Effect of a Prior Sham Marriage on Future Marriages
Last updated on Jul 20th, 2017
Marriage fraud can have a number of bad consequences on the immigrant who intends to benefit from it. Anyone who is thinking about engaging in marriage fraud or has entered a marriage which may appear to be fraudulent to a USCIS adjudicator should, at the very least, consult with an immigration attorney.
However, the truth is that many people will get away with marriage fraud. Many immigrants will receive a Green Card, receive citizenship, and go on to live happily ever after in the US, because of marriage fraud. However, it is also true that many people are caught.

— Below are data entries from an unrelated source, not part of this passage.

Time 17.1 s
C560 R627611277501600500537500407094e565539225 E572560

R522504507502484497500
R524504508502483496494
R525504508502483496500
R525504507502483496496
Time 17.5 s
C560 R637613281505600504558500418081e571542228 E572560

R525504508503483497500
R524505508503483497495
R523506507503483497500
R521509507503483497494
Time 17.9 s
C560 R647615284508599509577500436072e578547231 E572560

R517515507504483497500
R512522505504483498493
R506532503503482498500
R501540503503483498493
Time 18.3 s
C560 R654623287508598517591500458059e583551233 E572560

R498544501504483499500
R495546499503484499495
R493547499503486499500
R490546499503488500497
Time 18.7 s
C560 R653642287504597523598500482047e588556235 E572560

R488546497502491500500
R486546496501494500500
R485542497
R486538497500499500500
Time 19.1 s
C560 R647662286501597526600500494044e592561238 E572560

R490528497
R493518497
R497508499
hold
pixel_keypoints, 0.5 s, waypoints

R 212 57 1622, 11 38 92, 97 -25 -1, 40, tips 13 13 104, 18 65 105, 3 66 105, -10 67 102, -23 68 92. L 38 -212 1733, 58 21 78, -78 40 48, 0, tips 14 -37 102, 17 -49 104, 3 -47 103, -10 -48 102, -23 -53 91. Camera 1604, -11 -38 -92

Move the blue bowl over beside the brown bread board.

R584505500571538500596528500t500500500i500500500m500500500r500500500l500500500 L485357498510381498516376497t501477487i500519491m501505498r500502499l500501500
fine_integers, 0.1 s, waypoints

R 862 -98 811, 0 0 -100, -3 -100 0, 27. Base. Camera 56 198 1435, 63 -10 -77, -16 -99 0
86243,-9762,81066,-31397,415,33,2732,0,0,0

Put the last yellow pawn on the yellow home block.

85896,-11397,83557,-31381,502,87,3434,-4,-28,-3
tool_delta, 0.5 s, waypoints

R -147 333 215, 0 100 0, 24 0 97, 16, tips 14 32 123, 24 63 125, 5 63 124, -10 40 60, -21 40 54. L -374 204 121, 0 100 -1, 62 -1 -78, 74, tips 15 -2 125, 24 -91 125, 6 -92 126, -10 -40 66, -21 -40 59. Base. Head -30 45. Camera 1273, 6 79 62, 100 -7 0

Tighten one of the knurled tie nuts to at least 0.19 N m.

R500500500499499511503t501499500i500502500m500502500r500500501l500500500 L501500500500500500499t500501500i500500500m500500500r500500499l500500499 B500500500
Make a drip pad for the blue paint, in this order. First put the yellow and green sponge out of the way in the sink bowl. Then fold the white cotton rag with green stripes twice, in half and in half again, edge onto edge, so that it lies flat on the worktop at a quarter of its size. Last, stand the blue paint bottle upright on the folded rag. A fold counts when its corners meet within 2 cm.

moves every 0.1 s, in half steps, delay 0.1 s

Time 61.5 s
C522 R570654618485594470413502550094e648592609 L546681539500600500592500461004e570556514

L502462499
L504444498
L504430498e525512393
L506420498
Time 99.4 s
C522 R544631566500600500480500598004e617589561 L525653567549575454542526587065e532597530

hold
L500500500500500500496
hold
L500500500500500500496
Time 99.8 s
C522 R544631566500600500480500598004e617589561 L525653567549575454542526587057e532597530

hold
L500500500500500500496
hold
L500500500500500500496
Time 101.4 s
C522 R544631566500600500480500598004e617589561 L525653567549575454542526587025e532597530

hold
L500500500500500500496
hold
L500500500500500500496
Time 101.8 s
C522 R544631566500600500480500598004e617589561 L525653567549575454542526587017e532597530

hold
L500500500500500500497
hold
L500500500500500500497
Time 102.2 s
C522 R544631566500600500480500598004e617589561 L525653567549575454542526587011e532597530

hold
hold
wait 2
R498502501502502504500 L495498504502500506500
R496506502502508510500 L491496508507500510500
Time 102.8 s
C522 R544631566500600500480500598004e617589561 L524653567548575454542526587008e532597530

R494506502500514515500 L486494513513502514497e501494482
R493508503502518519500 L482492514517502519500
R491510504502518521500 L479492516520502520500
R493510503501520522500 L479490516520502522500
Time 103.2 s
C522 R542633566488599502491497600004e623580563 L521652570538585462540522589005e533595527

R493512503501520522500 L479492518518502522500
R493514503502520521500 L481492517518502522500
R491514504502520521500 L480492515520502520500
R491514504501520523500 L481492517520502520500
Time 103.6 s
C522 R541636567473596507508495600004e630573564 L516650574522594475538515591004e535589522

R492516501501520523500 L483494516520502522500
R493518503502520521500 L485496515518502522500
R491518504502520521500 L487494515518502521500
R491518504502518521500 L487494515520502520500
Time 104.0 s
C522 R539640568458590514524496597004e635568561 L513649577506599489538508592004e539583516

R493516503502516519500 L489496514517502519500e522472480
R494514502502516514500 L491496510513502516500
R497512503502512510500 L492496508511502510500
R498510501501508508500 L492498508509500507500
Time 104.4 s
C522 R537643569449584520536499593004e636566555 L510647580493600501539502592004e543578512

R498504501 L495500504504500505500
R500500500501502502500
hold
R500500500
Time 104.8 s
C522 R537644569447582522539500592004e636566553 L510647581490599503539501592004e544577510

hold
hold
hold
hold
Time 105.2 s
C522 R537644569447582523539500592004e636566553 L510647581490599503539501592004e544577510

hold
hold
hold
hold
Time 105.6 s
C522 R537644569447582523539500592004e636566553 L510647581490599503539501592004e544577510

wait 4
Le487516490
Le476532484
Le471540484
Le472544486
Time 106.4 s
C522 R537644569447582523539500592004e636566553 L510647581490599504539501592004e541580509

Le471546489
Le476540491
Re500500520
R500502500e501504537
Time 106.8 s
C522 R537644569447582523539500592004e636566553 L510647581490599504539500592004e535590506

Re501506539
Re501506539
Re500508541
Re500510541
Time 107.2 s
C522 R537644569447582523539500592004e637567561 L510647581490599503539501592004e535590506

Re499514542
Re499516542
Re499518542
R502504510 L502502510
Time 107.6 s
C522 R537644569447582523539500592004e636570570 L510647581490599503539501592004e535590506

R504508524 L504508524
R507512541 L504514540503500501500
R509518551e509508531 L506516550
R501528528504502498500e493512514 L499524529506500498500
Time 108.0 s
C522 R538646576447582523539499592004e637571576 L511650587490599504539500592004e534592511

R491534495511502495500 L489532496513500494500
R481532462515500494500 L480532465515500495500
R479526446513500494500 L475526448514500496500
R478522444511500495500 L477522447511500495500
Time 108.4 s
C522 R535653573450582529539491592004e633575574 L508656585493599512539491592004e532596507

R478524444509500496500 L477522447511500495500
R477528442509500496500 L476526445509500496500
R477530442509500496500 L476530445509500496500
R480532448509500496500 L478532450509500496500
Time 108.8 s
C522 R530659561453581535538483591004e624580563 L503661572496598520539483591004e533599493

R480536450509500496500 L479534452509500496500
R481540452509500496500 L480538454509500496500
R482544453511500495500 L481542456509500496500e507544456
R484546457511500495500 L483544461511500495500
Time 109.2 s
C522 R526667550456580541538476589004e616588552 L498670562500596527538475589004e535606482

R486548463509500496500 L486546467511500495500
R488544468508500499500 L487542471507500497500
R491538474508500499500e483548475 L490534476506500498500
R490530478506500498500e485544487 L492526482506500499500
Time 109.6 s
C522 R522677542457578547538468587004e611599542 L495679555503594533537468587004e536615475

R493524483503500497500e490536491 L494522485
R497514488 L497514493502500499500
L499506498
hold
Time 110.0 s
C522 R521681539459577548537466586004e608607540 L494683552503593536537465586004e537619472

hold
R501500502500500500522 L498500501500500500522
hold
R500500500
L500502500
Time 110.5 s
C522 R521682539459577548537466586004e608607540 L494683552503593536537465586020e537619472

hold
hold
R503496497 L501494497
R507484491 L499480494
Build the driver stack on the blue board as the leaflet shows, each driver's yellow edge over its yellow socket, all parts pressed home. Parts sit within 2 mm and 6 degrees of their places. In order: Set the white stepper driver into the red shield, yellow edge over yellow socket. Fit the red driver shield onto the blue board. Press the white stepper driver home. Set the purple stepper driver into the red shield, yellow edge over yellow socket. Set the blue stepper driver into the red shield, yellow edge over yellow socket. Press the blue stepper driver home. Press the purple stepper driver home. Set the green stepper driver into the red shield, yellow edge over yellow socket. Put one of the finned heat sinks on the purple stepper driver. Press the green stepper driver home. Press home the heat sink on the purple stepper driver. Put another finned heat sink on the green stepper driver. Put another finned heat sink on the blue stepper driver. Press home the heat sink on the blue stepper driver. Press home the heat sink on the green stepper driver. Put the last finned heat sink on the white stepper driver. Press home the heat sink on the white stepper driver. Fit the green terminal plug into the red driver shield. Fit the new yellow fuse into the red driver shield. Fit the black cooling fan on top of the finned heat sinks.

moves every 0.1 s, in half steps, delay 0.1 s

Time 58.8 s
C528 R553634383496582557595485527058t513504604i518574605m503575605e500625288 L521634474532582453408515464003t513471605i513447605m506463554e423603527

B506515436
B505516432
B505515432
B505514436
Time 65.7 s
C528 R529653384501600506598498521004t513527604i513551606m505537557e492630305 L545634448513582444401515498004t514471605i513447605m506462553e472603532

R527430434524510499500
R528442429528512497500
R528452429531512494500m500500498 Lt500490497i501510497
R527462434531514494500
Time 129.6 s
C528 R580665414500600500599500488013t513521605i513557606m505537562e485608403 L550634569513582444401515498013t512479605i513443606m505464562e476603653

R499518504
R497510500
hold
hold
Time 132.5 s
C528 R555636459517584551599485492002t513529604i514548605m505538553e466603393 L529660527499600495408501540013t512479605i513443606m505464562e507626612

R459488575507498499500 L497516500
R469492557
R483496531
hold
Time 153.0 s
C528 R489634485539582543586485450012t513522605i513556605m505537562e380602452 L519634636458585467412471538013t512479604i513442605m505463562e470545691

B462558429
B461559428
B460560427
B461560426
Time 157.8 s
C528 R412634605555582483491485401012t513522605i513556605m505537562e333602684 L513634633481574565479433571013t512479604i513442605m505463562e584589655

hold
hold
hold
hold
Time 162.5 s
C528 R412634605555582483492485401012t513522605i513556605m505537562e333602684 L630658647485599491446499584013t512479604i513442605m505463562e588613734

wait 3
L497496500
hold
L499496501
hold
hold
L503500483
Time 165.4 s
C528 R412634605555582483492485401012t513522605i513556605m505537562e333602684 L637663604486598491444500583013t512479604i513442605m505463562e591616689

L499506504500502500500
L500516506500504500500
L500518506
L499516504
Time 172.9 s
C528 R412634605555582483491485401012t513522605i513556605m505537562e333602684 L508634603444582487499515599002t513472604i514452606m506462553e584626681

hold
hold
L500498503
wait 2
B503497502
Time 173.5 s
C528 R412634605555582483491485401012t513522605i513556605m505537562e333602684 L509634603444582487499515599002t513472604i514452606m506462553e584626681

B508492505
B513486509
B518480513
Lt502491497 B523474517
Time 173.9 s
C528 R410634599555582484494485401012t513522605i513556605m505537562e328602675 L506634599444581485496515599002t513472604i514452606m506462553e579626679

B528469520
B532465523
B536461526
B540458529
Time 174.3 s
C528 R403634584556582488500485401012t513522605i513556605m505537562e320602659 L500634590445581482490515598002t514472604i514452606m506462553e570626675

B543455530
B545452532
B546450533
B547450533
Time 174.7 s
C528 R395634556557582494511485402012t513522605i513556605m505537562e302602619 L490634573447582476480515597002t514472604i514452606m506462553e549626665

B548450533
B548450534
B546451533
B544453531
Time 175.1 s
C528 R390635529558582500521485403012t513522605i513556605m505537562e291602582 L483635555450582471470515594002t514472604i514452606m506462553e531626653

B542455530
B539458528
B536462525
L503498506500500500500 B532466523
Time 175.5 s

For this reason, it is important to know some of the consequences of a sham marriage.
Here is just one:
When an American citizen marries a non-citizen, the citizen can file a Form I–130, to petition the government to recognize the non-citizen (the beneficiary) as a legal permanent resident. The couple has the burden to persuade the government that, when they married, they intended to establish a life together. However, separate from the couple’s burden, the government must deny the petition if it finds that the non-citizen ever entered into a sham marriage. All prior marriages can be considered, and if the government finds that any one of them is fraudulent, the beneficiary is forever barred from receiving an immigration benefit through marriage. This is a statutory bar that cannot be avoided.
The beneficiary need not have been prosecuted or convicted of marriage fraud, and the government may look at all relevant evidence. If the government identifies substantial and probative evidence of marriage fraud, then the burden shifts to the couple to show otherwise.
This is just one undesirable consequence that follows from a sham marriage. There are others; nonetheless, sham marriages will probably never end. Whether someone engages in a sham marriage is entirely their choice, but to do so without knowledge of all the consequences that follow from a sham marriage is foolhardy.